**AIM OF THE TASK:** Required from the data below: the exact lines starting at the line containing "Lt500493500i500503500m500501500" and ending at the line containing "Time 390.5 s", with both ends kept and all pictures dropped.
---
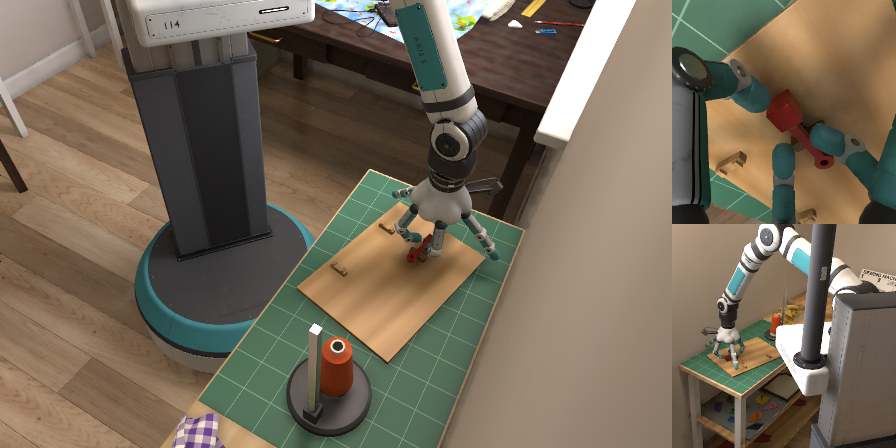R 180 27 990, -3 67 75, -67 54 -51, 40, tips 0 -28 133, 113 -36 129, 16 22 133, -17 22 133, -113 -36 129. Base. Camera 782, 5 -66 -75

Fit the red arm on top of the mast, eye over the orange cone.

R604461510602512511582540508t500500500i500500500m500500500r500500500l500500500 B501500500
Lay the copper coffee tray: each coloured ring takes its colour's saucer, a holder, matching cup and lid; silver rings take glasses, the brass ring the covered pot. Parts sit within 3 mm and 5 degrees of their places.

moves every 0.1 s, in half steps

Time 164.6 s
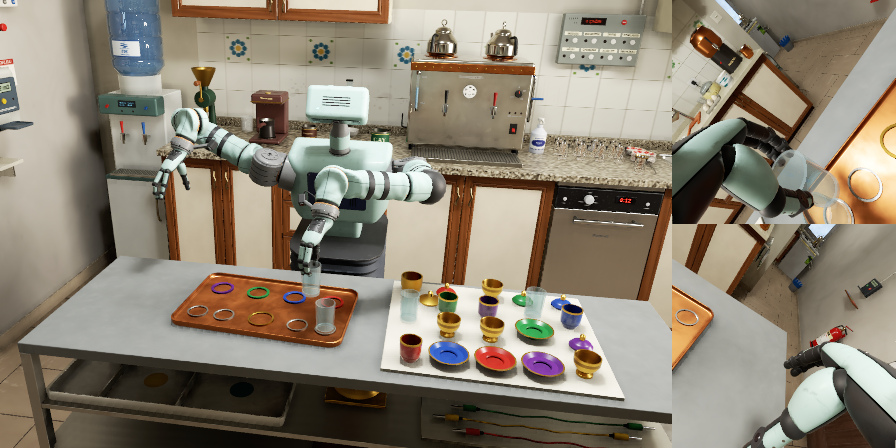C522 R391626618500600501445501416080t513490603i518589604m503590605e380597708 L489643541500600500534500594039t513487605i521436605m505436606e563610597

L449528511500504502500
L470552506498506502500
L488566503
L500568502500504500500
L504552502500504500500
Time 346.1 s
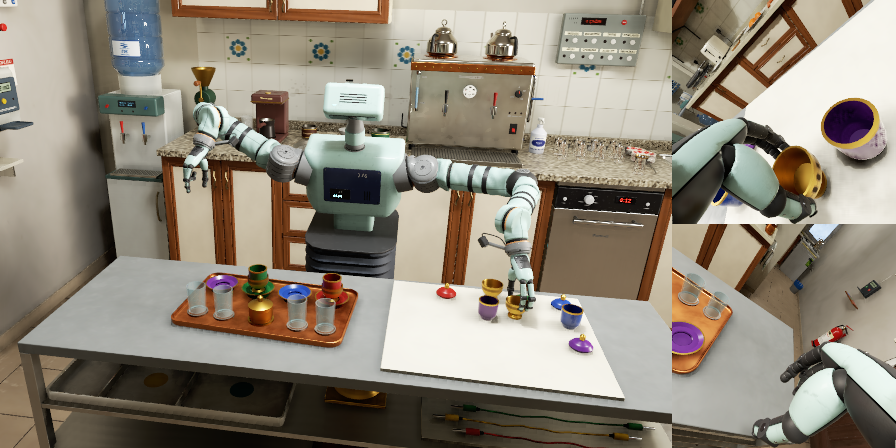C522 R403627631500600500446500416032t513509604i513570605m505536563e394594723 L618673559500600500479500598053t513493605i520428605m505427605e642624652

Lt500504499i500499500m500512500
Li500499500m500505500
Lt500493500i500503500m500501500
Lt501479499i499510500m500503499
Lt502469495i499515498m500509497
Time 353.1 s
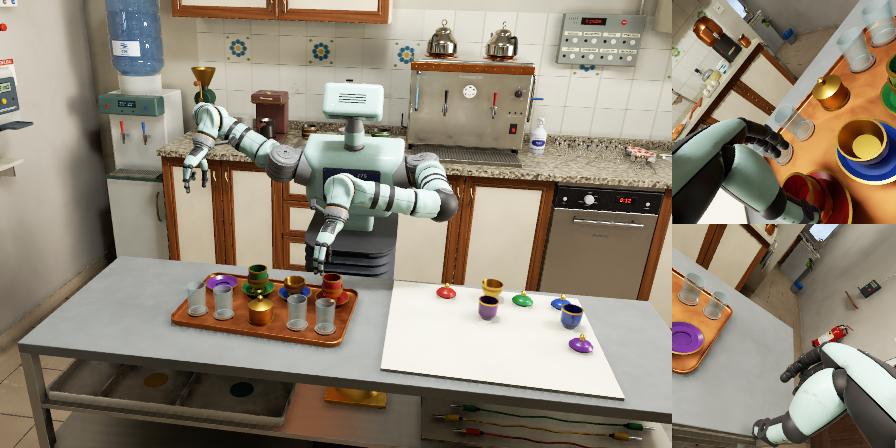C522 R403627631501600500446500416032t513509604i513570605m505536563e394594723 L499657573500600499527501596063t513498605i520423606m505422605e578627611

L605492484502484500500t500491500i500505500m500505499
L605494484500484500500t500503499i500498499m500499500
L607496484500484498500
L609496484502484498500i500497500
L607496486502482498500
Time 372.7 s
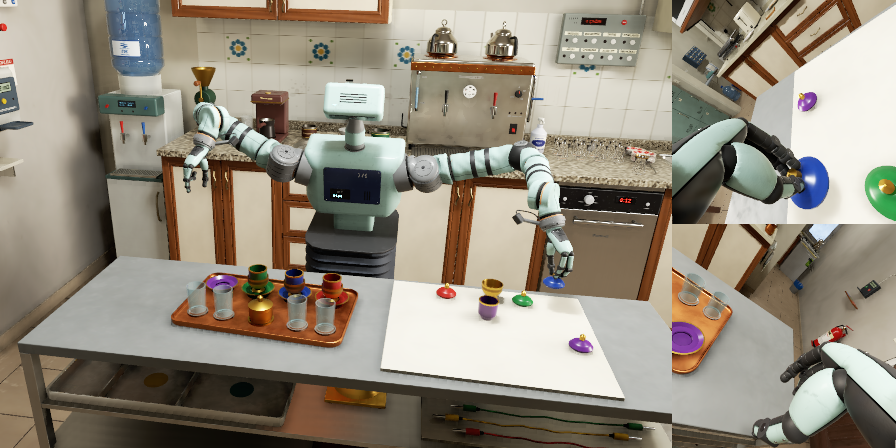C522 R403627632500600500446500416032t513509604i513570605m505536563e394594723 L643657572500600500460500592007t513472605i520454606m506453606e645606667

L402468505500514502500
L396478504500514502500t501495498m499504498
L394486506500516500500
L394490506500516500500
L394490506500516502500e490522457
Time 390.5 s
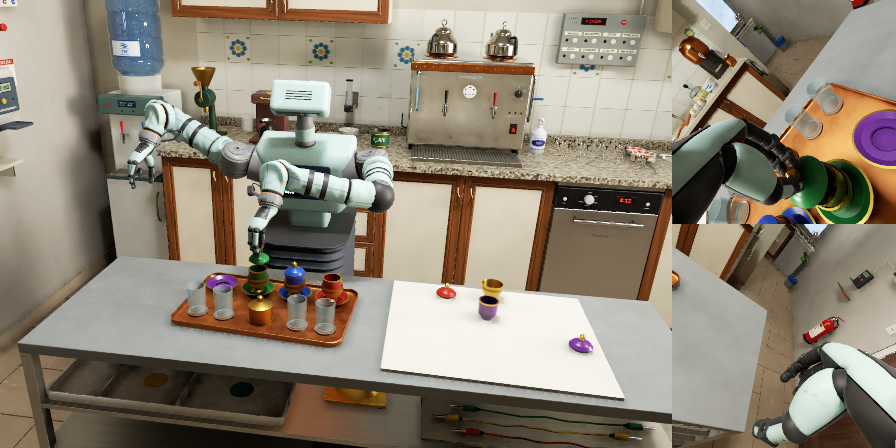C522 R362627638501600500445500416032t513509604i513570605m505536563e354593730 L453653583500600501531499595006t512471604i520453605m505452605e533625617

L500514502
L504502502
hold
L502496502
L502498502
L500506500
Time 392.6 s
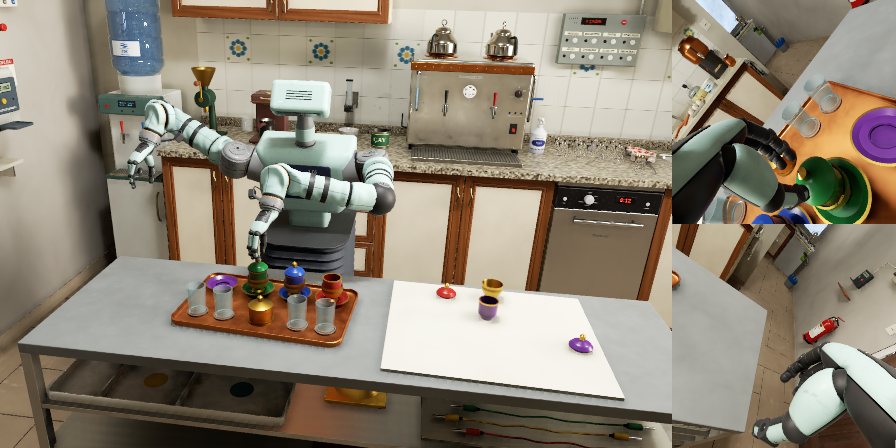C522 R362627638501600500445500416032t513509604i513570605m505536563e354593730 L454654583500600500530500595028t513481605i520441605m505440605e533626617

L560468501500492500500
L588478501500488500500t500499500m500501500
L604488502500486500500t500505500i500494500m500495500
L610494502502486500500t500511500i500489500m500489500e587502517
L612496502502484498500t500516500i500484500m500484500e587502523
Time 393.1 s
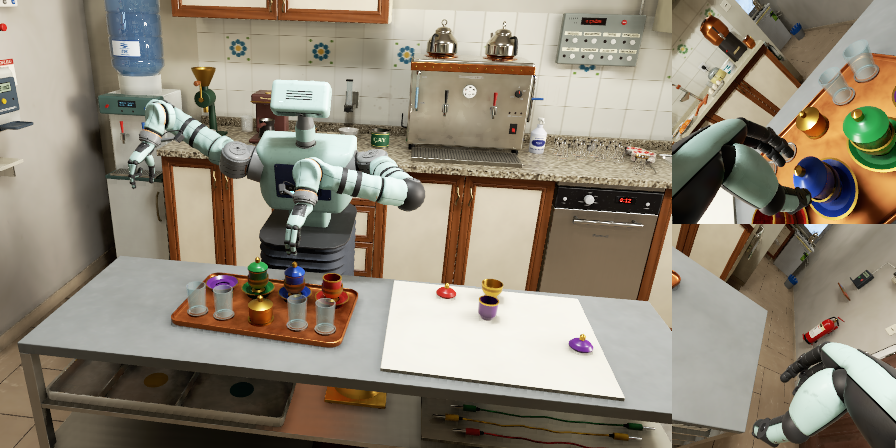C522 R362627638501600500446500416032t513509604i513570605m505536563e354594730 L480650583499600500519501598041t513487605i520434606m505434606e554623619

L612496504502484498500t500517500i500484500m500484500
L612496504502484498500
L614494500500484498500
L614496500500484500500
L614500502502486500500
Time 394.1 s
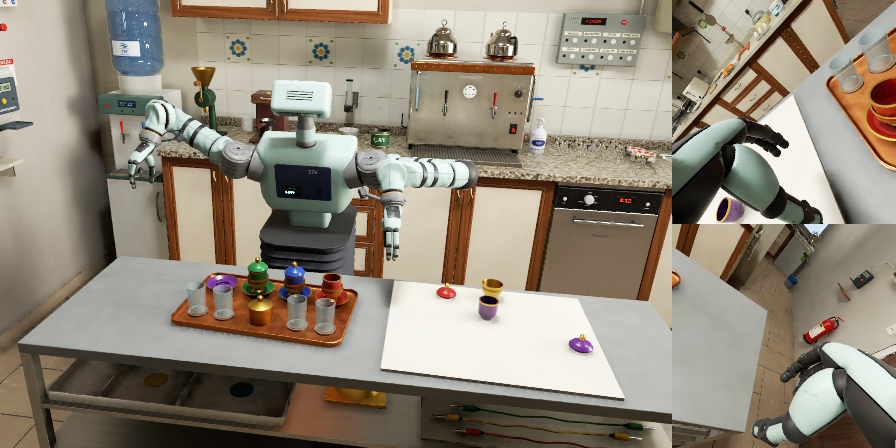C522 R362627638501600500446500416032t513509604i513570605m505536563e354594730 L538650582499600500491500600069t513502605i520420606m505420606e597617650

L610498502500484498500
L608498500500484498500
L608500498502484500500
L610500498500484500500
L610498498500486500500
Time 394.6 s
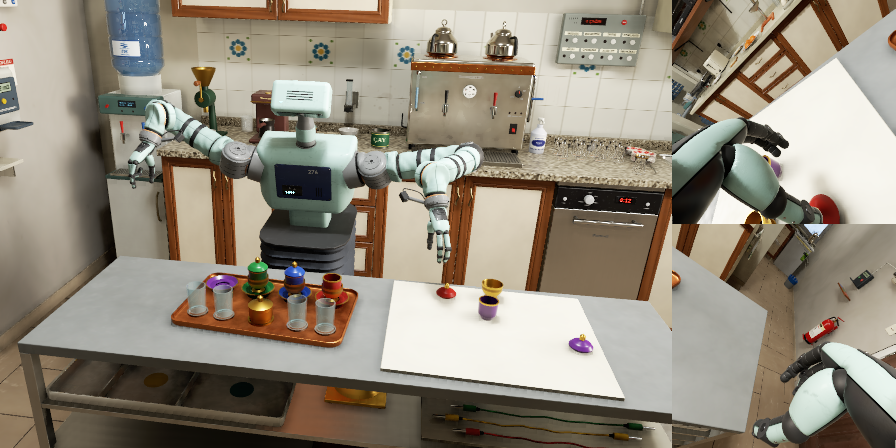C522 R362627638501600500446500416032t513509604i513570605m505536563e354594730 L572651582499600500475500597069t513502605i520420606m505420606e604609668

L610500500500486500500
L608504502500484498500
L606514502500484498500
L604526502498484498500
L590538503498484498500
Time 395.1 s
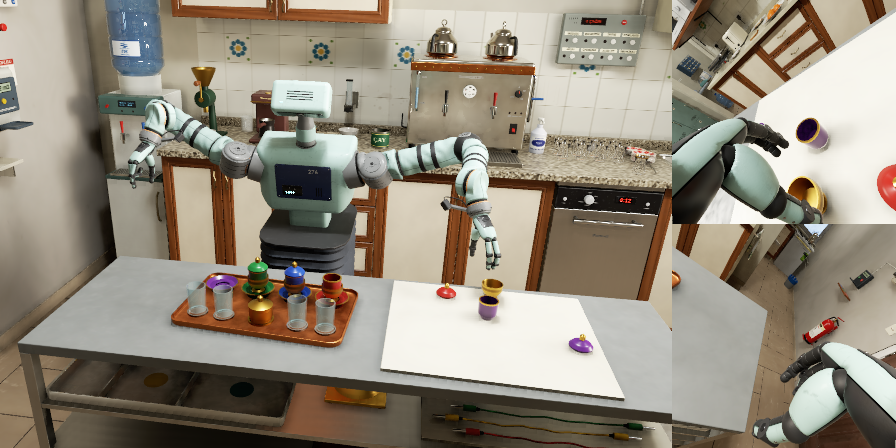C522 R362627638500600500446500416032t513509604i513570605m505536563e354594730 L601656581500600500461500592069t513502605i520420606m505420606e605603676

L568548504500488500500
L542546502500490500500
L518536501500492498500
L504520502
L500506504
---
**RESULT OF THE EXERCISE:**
Lt500493500i500503500m500501500
Lt501479499i499510500m500503499
Lt502469495i499515498m500509497
Time 353.1 s
C522 R403627631501600500446500416032t513509604i513570605m505536563e394594723 L499657573500600499527501596063t513498605i520423606m505422605e578627611

L605492484502484500500t500491500i500505500m500505499
L605494484500484500500t500503499i500498499m500499500
L607496484500484498500
L609496484502484498500i500497500
L607496486502482498500
Time 372.7 s
C522 R403627632500600500446500416032t513509604i513570605m505536563e394594723 L643657572500600500460500592007t513472605i520454606m506453606e645606667

L402468505500514502500
L396478504500514502500t501495498m499504498
L394486506500516500500
L394490506500516500500
L394490506500516502500e490522457
Time 390.5 s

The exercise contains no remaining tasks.